The distribution of trues and falses is close enough to uniform.Typically the array is of the size 20x600x20. I then sample 1000 times per slice of this array, taking 10000 different slices of this array according to some symmetry. Sampling from slices also make it less efficient. A simplified code would be like this:

using MaskedArrays: mask
A = rand(Bool, 20, 600, 20)
function fun1(A)
for i in size(A,1), j in size(A,2)
input_clusters = A[i, j, :]
possible_nodes = mask(A[:,:,i], input_clusters, :) |> findall
for _ in 1:1000
node = rand(possible_nodes) # this is what I actually use
end
end
end
julia> @btime fun1($A)
585.338 μs (12011 allocations: 316.83 KiB)

In fact, using masked arrays, although seeming to me to be the appropriate thing to do, is not efficient

function fun2(A)
for i in size(A,1), j in size(A,2)
input_clusters = A[i, j, :] |> findall
possible_nodes = A[input_clusters, :, i] |> findall
for _ in 1:1000
row_idx, col = Tuple(rand(possible_nodes))
row = input_clusters[row_idx]
node = CartesianIndex(row, col) # this is what I actually use
end
end
end
julia> @btime fun2($A)
22.545 μs (5 allocations: 26.66 KiB)

I can’t say I really understand how A and input_clusters interact but I assume it has something to do with the symmetries you mentioned. Amortizing findall over 1000 samples doesn’t sound unreasonable but if you also have an outer loop you could consider writing your own findall loop which writes into a preexisting vector and reuses it throughout the loop. Actually writing your own loop would probably be a good idea anyway since you could more directly incorporate input_clusters without making temporary arrays.
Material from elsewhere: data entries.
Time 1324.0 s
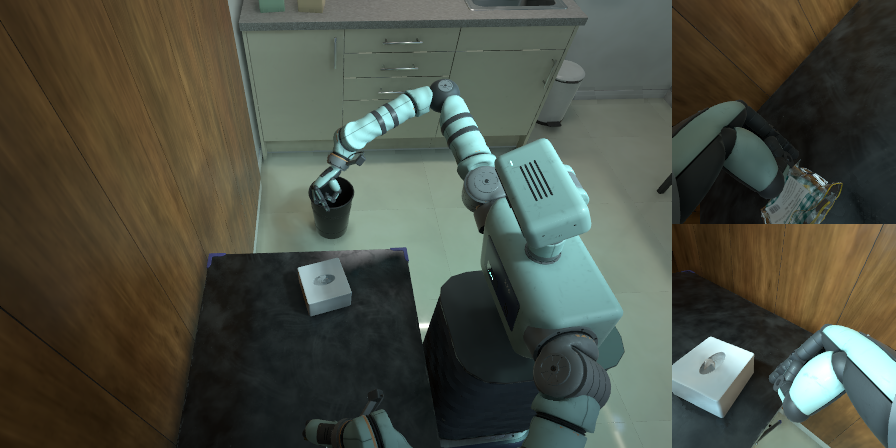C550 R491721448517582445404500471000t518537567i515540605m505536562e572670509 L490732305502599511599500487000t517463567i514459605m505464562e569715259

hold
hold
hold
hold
If you have guarantees that your trues density doesn’t fall too low it may very well be worth trying the already proposed rejection sampling.
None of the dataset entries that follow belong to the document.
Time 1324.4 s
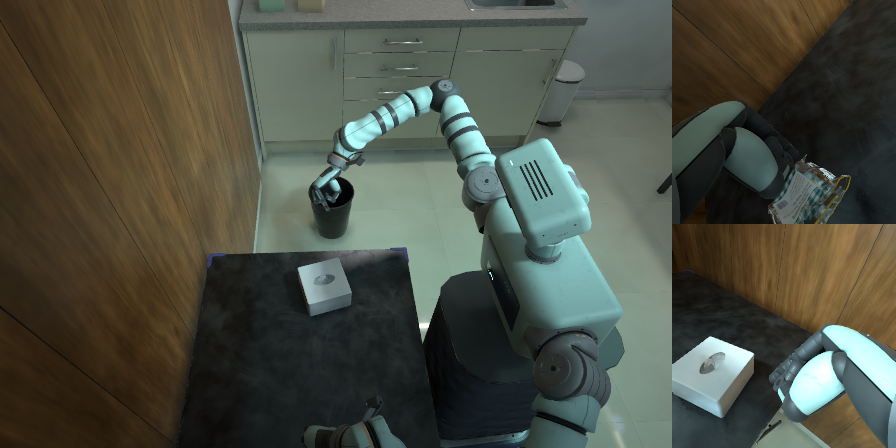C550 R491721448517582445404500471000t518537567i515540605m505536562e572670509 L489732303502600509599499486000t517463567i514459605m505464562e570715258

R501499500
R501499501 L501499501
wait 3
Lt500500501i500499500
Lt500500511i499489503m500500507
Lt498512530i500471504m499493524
You’re correct of course, now the running time is much more realistic as well. Can’t edit anymore, so I’ll repost here:

using MaskedArrays: mask
A = rand(Bool, 20, 600, 20)
function fun1(A)
for i in axes(A,1), j in axes(A,2)
input_clusters = A[i, j, :]
possible_nodes = mask(A[:,:,i], input_clusters, :) |> findall
for _ in 1:1000
node = rand(possible_nodes) # this is what I actually use
end
end
end
julia> @btime fun1($A)
7.155 s (199689892 allocations: 4.93 GiB)
function fun2(A)
for i in axes(A,1), j in axes(A,2)
input_clusters = A[i, j, :] |> findall
possible_nodes = A[input_clusters, :, i] |> findall
for _ in 1:1000
row_idx, col = Tuple(rand(possible_nodes))
row = input_clusters[row_idx]
node = CartesianIndex(row, col) # this is what I actually use
end
end
end
julia> @btime fun2($A)
396.924 ms (49892 allocations: 431.63 MiB)